The foreign financial institution (a bank in Malta) was an intended victim of a cyber-heist, while the other victims identified above were victims of BEC schemes.


In some BEC schemes involving victim companies in the United Kingdom, Mr Abass was said to have with one co-conspirator on May 12, 2019, how they anticipated fraudulent payments of approximately £6 million per week.


“Once a victim deposited funds into a bank account, the defendant would coordinate with other co-conspirators to obtain or move the funds, and then to further launder the funds,” the U.S. government said.


In addition to admitting defendant’s involvement in the schemes intending to defraud the victims listed above, Mr Abass was also said to have admitted involvement in a scheme to defraud a victim company in Qatar that was building an international school (the Qatari Victim Company) and the owner of that company.


He was also said to have in December 2019, begun conspiring with a co-conspirator to defraud the owner of the Qatari company “who was seeking a lender to invest $15,000,000 in a project to build an international school”.


Mr Abass’ alleged co-conspirator was said to have already defrauded the victim of funds at the time that the defendant joined the scheme.

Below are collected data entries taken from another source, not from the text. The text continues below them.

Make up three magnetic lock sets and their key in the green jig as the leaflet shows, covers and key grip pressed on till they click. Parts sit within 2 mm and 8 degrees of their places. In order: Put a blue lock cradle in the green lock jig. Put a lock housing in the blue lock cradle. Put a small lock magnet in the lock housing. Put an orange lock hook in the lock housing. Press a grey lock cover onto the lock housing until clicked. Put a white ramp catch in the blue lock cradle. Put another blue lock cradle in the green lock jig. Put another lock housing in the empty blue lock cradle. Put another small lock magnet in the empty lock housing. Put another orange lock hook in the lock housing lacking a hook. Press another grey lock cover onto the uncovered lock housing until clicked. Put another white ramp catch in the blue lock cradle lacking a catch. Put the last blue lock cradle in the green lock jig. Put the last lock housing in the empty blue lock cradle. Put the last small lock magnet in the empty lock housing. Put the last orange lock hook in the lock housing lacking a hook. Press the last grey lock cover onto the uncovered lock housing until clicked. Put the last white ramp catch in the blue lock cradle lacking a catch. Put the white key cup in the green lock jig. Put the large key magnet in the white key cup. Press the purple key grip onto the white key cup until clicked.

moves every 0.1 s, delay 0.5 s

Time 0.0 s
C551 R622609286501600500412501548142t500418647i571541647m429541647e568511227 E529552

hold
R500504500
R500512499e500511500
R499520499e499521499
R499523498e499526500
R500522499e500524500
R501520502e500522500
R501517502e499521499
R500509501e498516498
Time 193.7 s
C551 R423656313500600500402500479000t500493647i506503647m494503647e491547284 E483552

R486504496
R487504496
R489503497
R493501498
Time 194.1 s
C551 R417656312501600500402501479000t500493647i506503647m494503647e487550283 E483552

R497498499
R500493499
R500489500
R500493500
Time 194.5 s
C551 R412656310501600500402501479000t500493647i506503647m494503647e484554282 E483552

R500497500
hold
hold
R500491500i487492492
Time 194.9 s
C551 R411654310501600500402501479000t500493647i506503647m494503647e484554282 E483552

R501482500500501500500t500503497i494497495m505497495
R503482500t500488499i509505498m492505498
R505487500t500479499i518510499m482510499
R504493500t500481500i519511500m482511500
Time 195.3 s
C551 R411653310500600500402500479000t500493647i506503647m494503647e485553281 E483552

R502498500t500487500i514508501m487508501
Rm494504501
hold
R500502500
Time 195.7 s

“Beginning on or around December 11, 2019, the defendant began to communicate with the Victim Businessperson, fraudulently using the name Malik,” it was stated.


As Malik, the prosecution said further, Huspuppi falsely told the victim that he would open a bank account in the United States where the $15,000,000 loan could initially be deposited.


“In truth, defendant and Coconspirator A did not intend to assist the Victim Businessperson in securing a loan; they were defrauding the Victim Businessperson,” the prosecution alleged.